September 5th, 2008 by Max Gladwell · 4 Comments

The global phenomenon known as Green Drinks is a lot like social networking, only in the real world. How crazy is that?

It often seems like Max Gladwell exists not at the nexus of social media and green living but rather in the parallel worlds. We often attend networking events for each of these markets, and it’s more often the case that we get blank stares when it comes to discussing one world or the other. The techies are so wrapped up in the online environment that the actual environment is just that place where you raise money and do business. The greenies are so busy saving the world that they haven’t realized the organizational power of this virtual world. If you’re reading this, then you’re probably not among this group. In our experience out in the real world, though, you’d be the exception.

We make this observation for a couple reasons. First, we’d like to organize networking events that bring these worlds together. They’d have to start in Santa Monica, where we’re based, so let us know if you have any thoughts or ideas. Secondly, it sets up our first Green Drinks post.

Green Drinks is a global, social-networking phenomenon. We see it as a manifestation of the social web without actually being a part of the social web. In other words, it’s a Web 1.0 online environment that has given birth to a Web 2.0 offline environment. These analogies aren’t perfect, so let us explain

It’s described as “an organic, self-organizing network.” Green Drinks is almost completely decentralized into autonomous chapters in every locale. Each has its own logo. Many now have blogs and a few use online social networking, but it’s primarily a simple email subscription model, and there’s almost zero interconnection. The main Facebook group has all of 2,100 members, which seems scant considering there are chapters in 402 cities worldwide. We were aware of a company that was trying to bring all chapters into a single, online social network last year, but it doesn’t appear it ever went live. We also heard about a documentary project that was going to travel the world to film the Green Drinks culture but have heard nothing since. Other than its very simple and non-interactive website, Green Drinks has no way to tie all 402 cities and chapters together, which could be very powerful.
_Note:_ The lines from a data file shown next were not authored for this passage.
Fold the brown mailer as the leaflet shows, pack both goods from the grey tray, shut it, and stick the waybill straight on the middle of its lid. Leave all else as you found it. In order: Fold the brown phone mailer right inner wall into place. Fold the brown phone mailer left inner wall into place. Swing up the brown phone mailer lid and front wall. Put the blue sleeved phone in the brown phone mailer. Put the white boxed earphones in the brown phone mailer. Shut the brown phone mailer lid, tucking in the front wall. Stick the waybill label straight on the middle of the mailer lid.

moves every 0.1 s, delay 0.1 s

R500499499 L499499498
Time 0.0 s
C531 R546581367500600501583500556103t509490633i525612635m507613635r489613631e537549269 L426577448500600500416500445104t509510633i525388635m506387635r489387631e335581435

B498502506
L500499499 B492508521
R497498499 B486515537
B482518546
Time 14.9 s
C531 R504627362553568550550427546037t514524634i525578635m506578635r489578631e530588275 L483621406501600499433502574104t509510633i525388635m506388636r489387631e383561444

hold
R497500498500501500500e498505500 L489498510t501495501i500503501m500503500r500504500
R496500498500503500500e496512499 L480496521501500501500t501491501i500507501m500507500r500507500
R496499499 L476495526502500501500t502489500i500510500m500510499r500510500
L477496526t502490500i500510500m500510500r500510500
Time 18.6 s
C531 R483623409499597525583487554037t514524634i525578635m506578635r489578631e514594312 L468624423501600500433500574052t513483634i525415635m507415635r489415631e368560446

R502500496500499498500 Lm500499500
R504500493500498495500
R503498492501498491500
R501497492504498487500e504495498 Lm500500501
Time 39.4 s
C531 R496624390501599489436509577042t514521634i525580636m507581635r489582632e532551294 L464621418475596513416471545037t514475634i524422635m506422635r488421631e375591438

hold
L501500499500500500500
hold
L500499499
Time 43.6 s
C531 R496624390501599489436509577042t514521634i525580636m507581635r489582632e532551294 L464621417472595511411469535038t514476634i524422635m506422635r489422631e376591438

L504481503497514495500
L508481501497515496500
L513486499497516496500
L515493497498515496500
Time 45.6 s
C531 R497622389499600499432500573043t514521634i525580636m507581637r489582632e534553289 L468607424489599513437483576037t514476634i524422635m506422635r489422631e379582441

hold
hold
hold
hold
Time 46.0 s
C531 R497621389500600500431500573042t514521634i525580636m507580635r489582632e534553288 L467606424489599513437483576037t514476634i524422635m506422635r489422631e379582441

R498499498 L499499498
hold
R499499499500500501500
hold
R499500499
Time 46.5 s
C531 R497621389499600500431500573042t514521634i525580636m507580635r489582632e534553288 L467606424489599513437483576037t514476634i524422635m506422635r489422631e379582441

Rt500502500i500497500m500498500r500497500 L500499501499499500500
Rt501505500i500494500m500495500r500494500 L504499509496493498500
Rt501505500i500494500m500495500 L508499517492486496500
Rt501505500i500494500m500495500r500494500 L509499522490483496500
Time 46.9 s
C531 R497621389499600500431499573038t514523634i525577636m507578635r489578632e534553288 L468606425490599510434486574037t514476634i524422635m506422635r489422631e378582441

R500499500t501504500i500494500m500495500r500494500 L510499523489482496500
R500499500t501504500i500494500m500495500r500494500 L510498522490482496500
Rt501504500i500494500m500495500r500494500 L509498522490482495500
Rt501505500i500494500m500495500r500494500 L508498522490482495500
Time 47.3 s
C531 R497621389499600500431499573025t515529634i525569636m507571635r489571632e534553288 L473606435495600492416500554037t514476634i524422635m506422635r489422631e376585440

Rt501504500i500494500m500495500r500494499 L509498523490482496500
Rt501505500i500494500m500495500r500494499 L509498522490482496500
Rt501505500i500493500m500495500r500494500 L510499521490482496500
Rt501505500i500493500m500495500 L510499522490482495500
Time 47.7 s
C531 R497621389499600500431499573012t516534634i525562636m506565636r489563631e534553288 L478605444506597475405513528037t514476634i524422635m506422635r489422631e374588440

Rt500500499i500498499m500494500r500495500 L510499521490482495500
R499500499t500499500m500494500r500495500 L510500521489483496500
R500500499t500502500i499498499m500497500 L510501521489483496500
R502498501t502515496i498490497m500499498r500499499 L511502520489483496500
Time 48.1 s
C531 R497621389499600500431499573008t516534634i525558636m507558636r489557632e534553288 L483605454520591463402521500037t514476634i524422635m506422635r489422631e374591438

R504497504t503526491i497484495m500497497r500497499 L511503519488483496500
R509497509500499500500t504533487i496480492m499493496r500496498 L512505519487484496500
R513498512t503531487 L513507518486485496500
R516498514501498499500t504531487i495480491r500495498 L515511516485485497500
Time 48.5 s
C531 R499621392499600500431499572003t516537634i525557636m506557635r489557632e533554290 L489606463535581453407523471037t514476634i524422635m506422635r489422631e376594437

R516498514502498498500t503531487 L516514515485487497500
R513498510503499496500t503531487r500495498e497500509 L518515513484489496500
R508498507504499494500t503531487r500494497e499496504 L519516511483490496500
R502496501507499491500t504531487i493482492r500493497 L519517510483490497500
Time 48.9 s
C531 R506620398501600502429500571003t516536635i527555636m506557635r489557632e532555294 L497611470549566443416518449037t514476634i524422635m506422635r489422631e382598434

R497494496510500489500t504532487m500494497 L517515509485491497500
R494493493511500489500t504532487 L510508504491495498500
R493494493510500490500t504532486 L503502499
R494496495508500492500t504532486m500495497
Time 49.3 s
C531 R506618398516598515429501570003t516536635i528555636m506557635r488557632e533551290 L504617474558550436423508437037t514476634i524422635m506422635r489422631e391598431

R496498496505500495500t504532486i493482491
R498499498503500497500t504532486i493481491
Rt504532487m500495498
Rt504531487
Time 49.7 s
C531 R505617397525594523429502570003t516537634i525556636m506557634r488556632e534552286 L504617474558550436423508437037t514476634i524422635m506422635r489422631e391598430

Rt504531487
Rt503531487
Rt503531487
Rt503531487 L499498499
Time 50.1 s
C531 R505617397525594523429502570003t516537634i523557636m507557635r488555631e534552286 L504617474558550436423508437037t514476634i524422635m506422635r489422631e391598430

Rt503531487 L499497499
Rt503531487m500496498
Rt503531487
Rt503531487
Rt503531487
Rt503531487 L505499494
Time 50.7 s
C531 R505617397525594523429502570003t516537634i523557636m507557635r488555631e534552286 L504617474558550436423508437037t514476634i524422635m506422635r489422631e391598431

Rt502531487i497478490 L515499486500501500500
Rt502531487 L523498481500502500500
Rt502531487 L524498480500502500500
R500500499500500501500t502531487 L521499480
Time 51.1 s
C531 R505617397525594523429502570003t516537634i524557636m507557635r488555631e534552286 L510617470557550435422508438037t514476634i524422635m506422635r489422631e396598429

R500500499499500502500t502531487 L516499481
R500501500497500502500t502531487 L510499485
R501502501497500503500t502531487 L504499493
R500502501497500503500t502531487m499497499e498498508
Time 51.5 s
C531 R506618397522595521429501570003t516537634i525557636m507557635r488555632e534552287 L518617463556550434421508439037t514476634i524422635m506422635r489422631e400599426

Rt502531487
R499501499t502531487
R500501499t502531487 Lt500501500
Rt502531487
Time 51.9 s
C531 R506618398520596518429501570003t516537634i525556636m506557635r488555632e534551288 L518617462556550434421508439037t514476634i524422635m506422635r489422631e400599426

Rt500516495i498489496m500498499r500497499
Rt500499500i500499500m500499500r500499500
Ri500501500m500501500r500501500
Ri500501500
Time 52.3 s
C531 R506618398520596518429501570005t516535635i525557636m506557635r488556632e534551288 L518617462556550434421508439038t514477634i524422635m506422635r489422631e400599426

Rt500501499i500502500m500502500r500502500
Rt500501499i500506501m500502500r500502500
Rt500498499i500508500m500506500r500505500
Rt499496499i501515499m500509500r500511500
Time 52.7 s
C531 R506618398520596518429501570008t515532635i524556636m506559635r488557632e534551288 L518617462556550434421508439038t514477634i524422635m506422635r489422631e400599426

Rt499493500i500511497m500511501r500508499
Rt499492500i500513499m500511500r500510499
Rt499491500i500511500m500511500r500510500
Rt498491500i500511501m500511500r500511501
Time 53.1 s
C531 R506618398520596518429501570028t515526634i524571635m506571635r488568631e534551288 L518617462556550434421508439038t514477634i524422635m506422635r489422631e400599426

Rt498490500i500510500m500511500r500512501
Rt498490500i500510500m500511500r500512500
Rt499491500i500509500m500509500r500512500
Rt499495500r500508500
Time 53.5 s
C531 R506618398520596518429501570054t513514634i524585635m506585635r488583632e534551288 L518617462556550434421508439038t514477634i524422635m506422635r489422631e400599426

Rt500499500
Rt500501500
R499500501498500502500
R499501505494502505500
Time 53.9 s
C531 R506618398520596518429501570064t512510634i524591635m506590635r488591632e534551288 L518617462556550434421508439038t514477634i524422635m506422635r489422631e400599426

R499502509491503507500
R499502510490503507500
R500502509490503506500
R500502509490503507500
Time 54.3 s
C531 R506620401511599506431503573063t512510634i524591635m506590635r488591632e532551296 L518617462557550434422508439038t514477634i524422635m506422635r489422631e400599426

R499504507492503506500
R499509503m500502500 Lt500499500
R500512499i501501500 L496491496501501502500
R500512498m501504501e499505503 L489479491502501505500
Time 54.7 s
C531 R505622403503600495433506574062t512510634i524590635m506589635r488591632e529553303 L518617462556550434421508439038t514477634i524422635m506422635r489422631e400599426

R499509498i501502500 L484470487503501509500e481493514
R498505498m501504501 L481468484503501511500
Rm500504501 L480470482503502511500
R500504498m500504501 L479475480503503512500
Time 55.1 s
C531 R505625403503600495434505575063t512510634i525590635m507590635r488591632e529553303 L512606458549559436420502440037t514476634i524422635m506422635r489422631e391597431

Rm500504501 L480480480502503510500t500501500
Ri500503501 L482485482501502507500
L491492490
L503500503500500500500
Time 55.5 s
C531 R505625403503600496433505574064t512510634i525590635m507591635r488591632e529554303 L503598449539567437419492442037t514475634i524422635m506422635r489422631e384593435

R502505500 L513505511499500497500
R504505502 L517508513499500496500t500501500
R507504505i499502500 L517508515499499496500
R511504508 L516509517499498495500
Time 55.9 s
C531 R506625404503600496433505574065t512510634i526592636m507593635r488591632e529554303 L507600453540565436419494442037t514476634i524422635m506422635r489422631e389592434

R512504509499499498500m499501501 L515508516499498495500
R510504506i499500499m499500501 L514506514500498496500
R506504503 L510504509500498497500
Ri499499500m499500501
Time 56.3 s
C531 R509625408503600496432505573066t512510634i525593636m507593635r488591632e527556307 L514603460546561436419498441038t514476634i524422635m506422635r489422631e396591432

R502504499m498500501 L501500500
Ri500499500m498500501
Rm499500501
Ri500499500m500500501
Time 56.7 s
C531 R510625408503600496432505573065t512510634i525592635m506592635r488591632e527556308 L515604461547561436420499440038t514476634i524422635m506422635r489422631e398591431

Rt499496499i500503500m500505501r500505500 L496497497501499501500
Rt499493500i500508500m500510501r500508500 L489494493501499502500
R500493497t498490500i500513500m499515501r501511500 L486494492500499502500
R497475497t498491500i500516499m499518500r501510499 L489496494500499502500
This speaks to our point that greenies in general and Green Drinks in particular can be much more effective in their efforts to network with one another, meet like-minded people, and affect change by adding social media to those efforts. The difficult part for Green Drinks is done. They’ve managed to get hundreds of thousands of people to meet in the real world, have a drink, and discuss green issues. Taking these conversations online is the easy part, and we’d be more than happy to help.

With that said, we attended L.A. Green Drinks last night and met many cool and interesting people. It was hosted at The Green Life, a small eco shop on Main St. in Santa Monica, and this is who we met.

Ms. America Michael is Director of Collection Events for ASL Recycling. The company recycles e-waste, and one of the things America does is to organize collection events with nonprofit organizations, where they earn a percentage of the haul. E-waste includes computers, monitors, printers, etc. America posed for this photo with this random, jolly-green giant, who made a guest appearance. Yes, her name is really America.

Michael Carpol is a senior at UCLA, and he’s got a lot going on. Green the Greeks is one of his endeavors. This is “a student organization…committed to creating and advancing a culture of sustainability within the Greek community. Michael is a third-year Economics Major, Public Policy and Environmental Studies Minors. He has a passion for a better, cleaner world that equals his passion for Greek life.” It’s a strange coincidence that we watched Revenge of the Nerds after the Green Drinks event. It was on, and we had work to do.

Ken Jordan, half of the electronic-music duo known as The Crystal Method, was there helping to promote an Earthdance fundraiser party with is girlfriend. It looks like the nexus of raving and green living, and we’re all over it. It was a pleasure meeting Ken, since we’re big electronica fans. We devoured CM’s first album, Vegas, when it came out in ’97, along with a lot of Fat Boy Slim and Propellerheads. Hopefully we’ll be able to make the event. Should be a blast. And in ’90s-rave fashion, the location will remain a secret until the last minute. Here’s the flier:

Eric Seider is Director of the Permaculture Research Institute. What is permaculture? It’s “the conscious design and maintenance of agriculturally productive ecosystems which have the diversity, stability, and resilience of natural ecosystems. It is the harmonious integration of landscape and people providing their food, energy, shelter, and other material and non-material needs in a sustainable way. Without permanent agriculture there is no possibility of a stable social order.” Indeed.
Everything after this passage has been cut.